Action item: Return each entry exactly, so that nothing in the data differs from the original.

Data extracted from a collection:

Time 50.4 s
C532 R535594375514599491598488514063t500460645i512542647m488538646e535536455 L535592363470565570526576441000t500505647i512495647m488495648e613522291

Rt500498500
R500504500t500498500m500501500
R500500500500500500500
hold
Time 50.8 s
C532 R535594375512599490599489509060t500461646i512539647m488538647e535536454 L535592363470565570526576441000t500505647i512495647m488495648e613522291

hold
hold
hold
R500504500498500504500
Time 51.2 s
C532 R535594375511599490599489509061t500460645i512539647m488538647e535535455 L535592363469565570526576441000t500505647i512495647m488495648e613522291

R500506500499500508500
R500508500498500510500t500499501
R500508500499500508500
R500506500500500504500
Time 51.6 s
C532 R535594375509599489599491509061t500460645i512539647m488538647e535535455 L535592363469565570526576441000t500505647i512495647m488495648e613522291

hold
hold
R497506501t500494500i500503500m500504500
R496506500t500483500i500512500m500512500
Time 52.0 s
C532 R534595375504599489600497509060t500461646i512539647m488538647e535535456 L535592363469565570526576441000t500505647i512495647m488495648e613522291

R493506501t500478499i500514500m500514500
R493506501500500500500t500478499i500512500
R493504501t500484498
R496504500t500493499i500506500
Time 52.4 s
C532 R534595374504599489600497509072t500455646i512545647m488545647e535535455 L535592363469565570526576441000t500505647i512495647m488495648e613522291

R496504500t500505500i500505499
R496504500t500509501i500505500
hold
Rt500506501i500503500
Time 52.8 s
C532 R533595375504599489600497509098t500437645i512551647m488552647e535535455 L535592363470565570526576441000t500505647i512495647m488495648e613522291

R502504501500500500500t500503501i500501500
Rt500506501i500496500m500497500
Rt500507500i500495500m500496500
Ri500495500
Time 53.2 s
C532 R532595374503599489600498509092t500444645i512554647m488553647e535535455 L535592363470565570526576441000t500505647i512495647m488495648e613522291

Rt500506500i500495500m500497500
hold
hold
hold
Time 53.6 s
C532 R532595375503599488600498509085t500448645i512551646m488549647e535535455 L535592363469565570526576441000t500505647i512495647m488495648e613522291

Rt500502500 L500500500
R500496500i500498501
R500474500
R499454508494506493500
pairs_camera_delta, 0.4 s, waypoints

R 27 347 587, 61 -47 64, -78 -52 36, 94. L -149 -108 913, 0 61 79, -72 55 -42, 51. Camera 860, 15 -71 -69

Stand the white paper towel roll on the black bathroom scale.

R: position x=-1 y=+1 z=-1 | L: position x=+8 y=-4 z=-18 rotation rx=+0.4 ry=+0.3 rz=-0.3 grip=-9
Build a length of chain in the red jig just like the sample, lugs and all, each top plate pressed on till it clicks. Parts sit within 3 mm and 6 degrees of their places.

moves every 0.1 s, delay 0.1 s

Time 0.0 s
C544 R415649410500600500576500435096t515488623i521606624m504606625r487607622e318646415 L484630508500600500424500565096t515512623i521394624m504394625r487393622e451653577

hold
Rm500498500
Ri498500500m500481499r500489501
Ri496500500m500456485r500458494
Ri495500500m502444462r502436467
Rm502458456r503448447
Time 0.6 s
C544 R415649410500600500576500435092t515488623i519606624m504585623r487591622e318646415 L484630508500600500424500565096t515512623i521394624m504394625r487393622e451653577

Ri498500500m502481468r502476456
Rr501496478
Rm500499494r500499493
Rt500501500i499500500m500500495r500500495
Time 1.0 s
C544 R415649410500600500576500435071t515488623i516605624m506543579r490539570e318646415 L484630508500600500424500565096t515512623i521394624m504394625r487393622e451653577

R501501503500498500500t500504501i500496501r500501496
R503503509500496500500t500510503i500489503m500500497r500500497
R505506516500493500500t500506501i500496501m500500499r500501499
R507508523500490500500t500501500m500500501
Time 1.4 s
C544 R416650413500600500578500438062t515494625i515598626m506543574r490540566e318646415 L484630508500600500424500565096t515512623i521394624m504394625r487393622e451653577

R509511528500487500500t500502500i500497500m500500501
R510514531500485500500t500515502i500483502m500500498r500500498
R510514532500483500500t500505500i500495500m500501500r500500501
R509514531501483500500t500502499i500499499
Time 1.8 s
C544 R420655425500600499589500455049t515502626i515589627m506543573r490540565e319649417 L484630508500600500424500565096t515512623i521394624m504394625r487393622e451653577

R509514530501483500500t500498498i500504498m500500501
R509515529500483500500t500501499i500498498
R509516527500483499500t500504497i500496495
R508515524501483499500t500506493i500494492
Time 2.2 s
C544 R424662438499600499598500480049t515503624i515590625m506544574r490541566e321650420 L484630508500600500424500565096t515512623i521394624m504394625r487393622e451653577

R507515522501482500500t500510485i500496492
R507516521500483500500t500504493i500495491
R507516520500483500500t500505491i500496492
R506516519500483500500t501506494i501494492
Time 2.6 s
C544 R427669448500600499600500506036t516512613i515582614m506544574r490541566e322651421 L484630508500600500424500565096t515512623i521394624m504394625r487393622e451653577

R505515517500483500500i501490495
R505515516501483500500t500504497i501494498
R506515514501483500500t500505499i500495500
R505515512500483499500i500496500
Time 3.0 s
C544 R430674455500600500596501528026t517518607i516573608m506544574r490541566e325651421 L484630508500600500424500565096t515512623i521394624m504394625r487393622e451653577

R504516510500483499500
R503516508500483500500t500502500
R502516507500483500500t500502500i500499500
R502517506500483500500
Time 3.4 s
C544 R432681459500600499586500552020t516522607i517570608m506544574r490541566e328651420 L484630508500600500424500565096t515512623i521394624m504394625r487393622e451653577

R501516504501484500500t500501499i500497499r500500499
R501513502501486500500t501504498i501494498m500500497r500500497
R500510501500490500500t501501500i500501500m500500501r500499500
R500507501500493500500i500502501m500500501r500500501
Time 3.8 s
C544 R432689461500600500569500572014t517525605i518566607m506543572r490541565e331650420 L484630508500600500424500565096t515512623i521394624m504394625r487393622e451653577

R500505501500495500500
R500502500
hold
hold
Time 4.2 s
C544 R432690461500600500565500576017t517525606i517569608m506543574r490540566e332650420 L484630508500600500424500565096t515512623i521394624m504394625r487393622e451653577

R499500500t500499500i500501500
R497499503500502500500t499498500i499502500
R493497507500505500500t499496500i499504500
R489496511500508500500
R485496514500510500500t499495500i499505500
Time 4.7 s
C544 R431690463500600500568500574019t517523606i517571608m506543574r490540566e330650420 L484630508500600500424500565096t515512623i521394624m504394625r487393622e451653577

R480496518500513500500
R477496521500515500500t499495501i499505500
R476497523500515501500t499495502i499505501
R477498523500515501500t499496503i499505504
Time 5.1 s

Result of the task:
Time 50.4 s
C532 R535594375514599491598488514063t500460645i512542647m488538646e535536455 L535592363470565570526576441000t500505647i512495647m488495648e613522291

Rt500498500
R500504500t500498500m500501500
R500500500500500500500
hold
Time 50.8 s
C532 R535594375512599490599489509060t500461646i512539647m488538647e535536454 L535592363470565570526576441000t500505647i512495647m488495648e613522291

hold
hold
hold
R500504500498500504500
Time 51.2 s
C532 R535594375511599490599489509061t500460645i512539647m488538647e535535455 L535592363469565570526576441000t500505647i512495647m488495648e613522291

R500506500499500508500
R500508500498500510500t500499501
R500508500499500508500
R500506500500500504500
Time 51.6 s
C532 R535594375509599489599491509061t500460645i512539647m488538647e535535455 L535592363469565570526576441000t500505647i512495647m488495648e613522291

hold
hold
R497506501t500494500i500503500m500504500
R496506500t500483500i500512500m500512500
Time 52.0 s
C532 R534595375504599489600497509060t500461646i512539647m488538647e535535456 L535592363469565570526576441000t500505647i512495647m488495648e613522291

R493506501t500478499i500514500m500514500
R493506501500500500500t500478499i500512500
R493504501t500484498
R496504500t500493499i500506500
Time 52.4 s
C532 R534595374504599489600497509072t500455646i512545647m488545647e535535455 L535592363469565570526576441000t500505647i512495647m488495648e613522291

R496504500t500505500i500505499
R496504500t500509501i500505500
hold
Rt500506501i500503500
Time 52.8 s
C532 R533595375504599489600497509098t500437645i512551647m488552647e535535455 L535592363470565570526576441000t500505647i512495647m488495648e613522291

R502504501500500500500t500503501i500501500
Rt500506501i500496500m500497500
Rt500507500i500495500m500496500
Ri500495500
Time 53.2 s
C532 R532595374503599489600498509092t500444645i512554647m488553647e535535455 L535592363470565570526576441000t500505647i512495647m488495648e613522291

Rt500506500i500495500m500497500
hold
hold
hold
Time 53.6 s
C532 R532595375503599488600498509085t500448645i512551646m488549647e535535455 L535592363469565570526576441000t500505647i512495647m488495648e613522291

Rt500502500 L500500500
R500496500i500498501
R500474500
R499454508494506493500
pairs_camera_delta, 0.4 s, waypoints

R 27 347 587, 61 -47 64, -78 -52 36, 94. L -149 -108 913, 0 61 79, -72 55 -42, 51. Camera 860, 15 -71 -69

Stand the white paper towel roll on the black bathroom scale.

R: position x=-1 y=+1 z=-1 | L: position x=+8 y=-4 z=-18 rotation rx=+0.4 ry=+0.3 rz=-0.3 grip=-9
Build a length of chain in the red jig just like the sample, lugs and all, each top plate pressed on till it clicks. Parts sit within 3 mm and 6 degrees of their places.

moves every 0.1 s, delay 0.1 s

Time 0.0 s
C544 R415649410500600500576500435096t515488623i521606624m504606625r487607622e318646415 L484630508500600500424500565096t515512623i521394624m504394625r487393622e451653577

hold
Rm500498500
Ri498500500m500481499r500489501
Ri496500500m500456485r500458494
Ri495500500m502444462r502436467
Rm502458456r503448447
Time 0.6 s
C544 R415649410500600500576500435092t515488623i519606624m504585623r487591622e318646415 L484630508500600500424500565096t515512623i521394624m504394625r487393622e451653577

Ri498500500m502481468r502476456
Rr501496478
Rm500499494r500499493
Rt500501500i499500500m500500495r500500495
Time 1.0 s
C544 R415649410500600500576500435071t515488623i516605624m506543579r490539570e318646415 L484630508500600500424500565096t515512623i521394624m504394625r487393622e451653577

R501501503500498500500t500504501i500496501r500501496
R503503509500496500500t500510503i500489503m500500497r500500497
R505506516500493500500t500506501i500496501m500500499r500501499
R507508523500490500500t500501500m500500501
Time 1.4 s
C544 R416650413500600500578500438062t515494625i515598626m506543574r490540566e318646415 L484630508500600500424500565096t515512623i521394624m504394625r487393622e451653577

R509511528500487500500t500502500i500497500m500500501
R510514531500485500500t500515502i500483502m500500498r500500498
R510514532500483500500t500505500i500495500m500501500r500500501
R509514531501483500500t500502499i500499499
Time 1.8 s
C544 R420655425500600499589500455049t515502626i515589627m506543573r490540565e319649417 L484630508500600500424500565096t515512623i521394624m504394625r487393622e451653577

R509514530501483500500t500498498i500504498m500500501
R509515529500483500500t500501499i500498498
R509516527500483499500t500504497i500496495
R508515524501483499500t500506493i500494492
Time 2.2 s
C544 R424662438499600499598500480049t515503624i515590625m506544574r490541566e321650420 L484630508500600500424500565096t515512623i521394624m504394625r487393622e451653577

R507515522501482500500t500510485i500496492
R507516521500483500500t500504493i500495491
R507516520500483500500t500505491i500496492
R506516519500483500500t501506494i501494492
Time 2.6 s
C544 R427669448500600499600500506036t516512613i515582614m506544574r490541566e322651421 L484630508500600500424500565096t515512623i521394624m504394625r487393622e451653577

R505515517500483500500i501490495
R505515516501483500500t500504497i501494498
R506515514501483500500t500505499i500495500
R505515512500483499500i500496500
Time 3.0 s
C544 R430674455500600500596501528026t517518607i516573608m506544574r490541566e325651421 L484630508500600500424500565096t515512623i521394624m504394625r487393622e451653577

R504516510500483499500
R503516508500483500500t500502500
R502516507500483500500t500502500i500499500
R502517506500483500500
Time 3.4 s
C544 R432681459500600499586500552020t516522607i517570608m506544574r490541566e328651420 L484630508500600500424500565096t515512623i521394624m504394625r487393622e451653577

R501516504501484500500t500501499i500497499r500500499
R501513502501486500500t501504498i501494498m500500497r500500497
R500510501500490500500t501501500i500501500m500500501r500499500
R500507501500493500500i500502501m500500501r500500501
Time 3.8 s
C544 R432689461500600500569500572014t517525605i518566607m506543572r490541565e331650420 L484630508500600500424500565096t515512623i521394624m504394625r487393622e451653577

R500505501500495500500
R500502500
hold
hold
Time 4.2 s
C544 R432690461500600500565500576017t517525606i517569608m506543574r490540566e332650420 L484630508500600500424500565096t515512623i521394624m504394625r487393622e451653577

R499500500t500499500i500501500
R497499503500502500500t499498500i499502500
R493497507500505500500t499496500i499504500
R489496511500508500500
R485496514500510500500t499495500i499505500
Time 4.7 s
C544 R431690463500600500568500574019t517523606i517571608m506543574r490540566e330650420 L484630508500600500424500565096t515512623i521394624m504394625r487393622e451653577

R480496518500513500500
R477496521500515500500t499495501i499505500
R476497523500515501500t499495502i499505501
R477498523500515501500t499496503i499505504
Time 5.1 s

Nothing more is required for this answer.